L'indéfinissable serait-il contagieux ? Parler de littérature érotique sans savoir ce que veut dire "érotique", c'est poser l'antique question : qu'est-ce que c'est que la littérature ?

Un livre comme Tricks, de Renaud Camus, aide à… ne pas répondre. L'auteur, qui signe aussi Duparc, est connu pour s'intéresser aux mots plus qu'aux choses, qu'à « la » chose. L'analyse que Georges Raillard donne, ci-dessous, de son dernier roman suffit à suggérer que Travers, après Passage et Échange, ne relève pas précisément du reportage rudimentaire.

Or Tricks s'y apparente. Comme le titre l'indique aux anglophones et aux connaisseurs, il s'agit d'aventures sexuelles, entre inconnus et sans lendemain, dans des endroits spécialisés du monde entier. A titre documentaire, toutes les « dragues » d'un même mois, au total quatorze, ont été réunies. Les autres résultent d'un choix.

Qu'elles se passent à Los Angeles, aux Tuileries ou derrière Notre-Dame, sur fond de Requiem ou de résultats électoraux à la télévision, toutes ces brèves rencontres se ressemblent jusqu'à ne laisser qu'un seul souvenir. Le désir et le plaisir apparaissent dans tout leur ressassement.

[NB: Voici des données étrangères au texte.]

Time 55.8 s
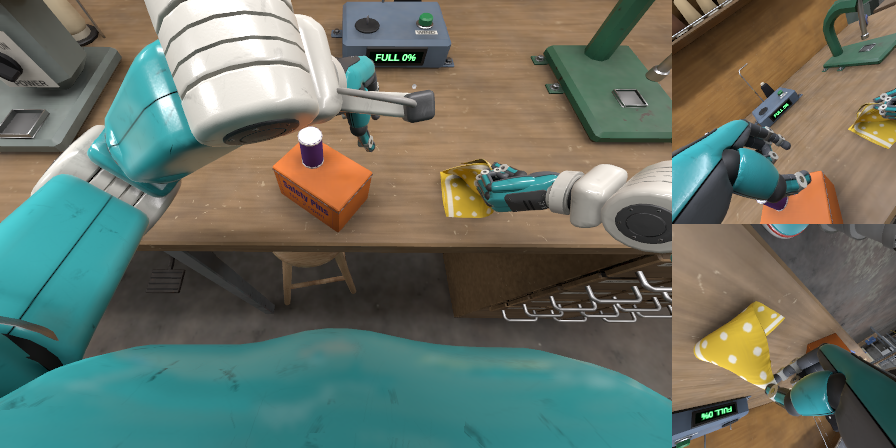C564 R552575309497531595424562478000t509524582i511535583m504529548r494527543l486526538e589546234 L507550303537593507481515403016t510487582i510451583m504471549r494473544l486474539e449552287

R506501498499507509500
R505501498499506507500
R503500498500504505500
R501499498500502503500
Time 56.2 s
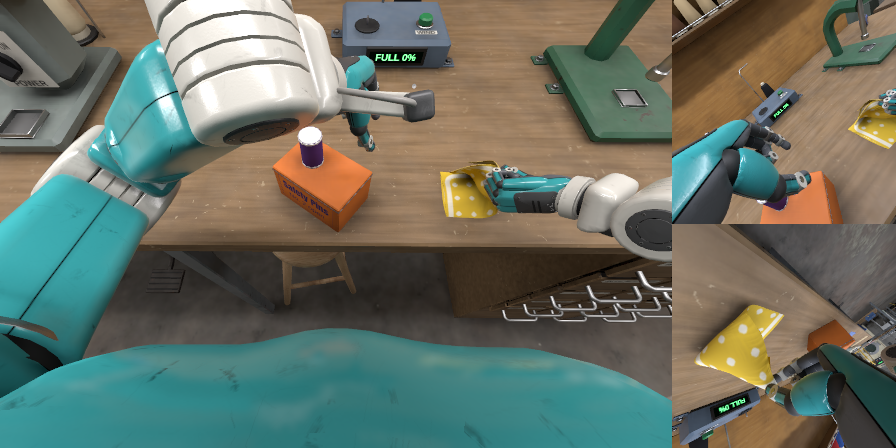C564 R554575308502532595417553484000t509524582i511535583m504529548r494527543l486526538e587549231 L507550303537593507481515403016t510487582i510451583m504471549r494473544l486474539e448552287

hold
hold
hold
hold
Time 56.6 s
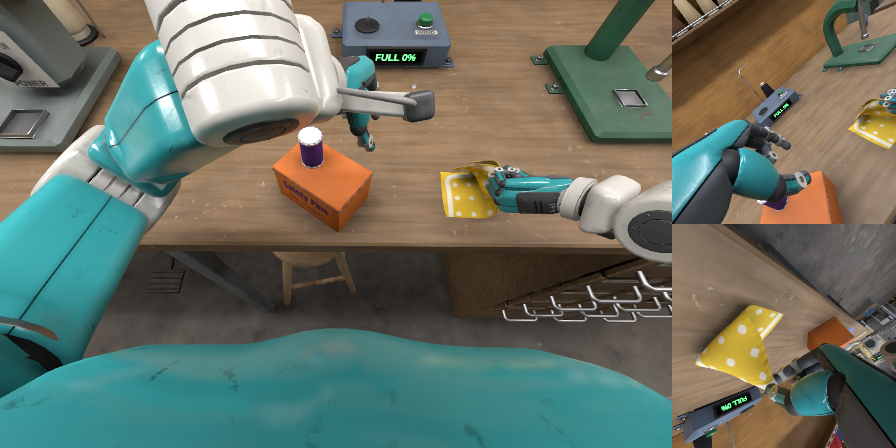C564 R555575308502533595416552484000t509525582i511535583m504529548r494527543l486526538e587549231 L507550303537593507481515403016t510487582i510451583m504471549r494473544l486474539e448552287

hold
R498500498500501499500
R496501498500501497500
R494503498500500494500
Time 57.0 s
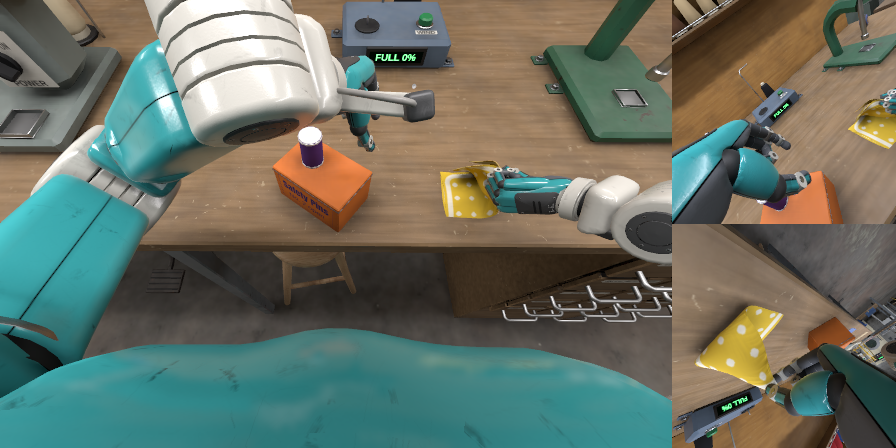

Cet effet de monotonie est intentionnel. L'auteur s'est refusé le moindre fantasme, recul intellectuel ou tremblement de style. L'écriture se veut procès-verbal de police, description anatomique ; on dirait parfois : compte-rendu d'autopsie. Tout au plus sent-on passer, dans ces attouchements anonymes, un mélange de tranquillité et de bienveillance à fonds perdus.

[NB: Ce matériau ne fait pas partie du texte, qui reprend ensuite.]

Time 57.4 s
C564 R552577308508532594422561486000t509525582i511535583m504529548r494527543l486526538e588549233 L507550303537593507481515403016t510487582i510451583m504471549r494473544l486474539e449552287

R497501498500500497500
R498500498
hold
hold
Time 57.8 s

Est-ce pour autant de la littérature ? Dans une préface, Roland Barthes l'assure. Bien qu'il se défende d'exercer le moindre pouvoir, une telle affirmation, venant de lui, vaut actuellement brevet. Entre autres motifs, il invoque que ces amours lui suggèrent, par métaphore, d'autres relations. Bataille, déjà, fondait son goût des récits érotiques, dans l'Anus solaire, sur l'impression que « chaque chose est la parodie d'une autre ».

Preuve qu'à la limite le lecteur peut prendre plaisir à tout, avec un minimum d'érudition, et qu'en littérature comme en amour le meilleur, c'est ce qu'on apporte.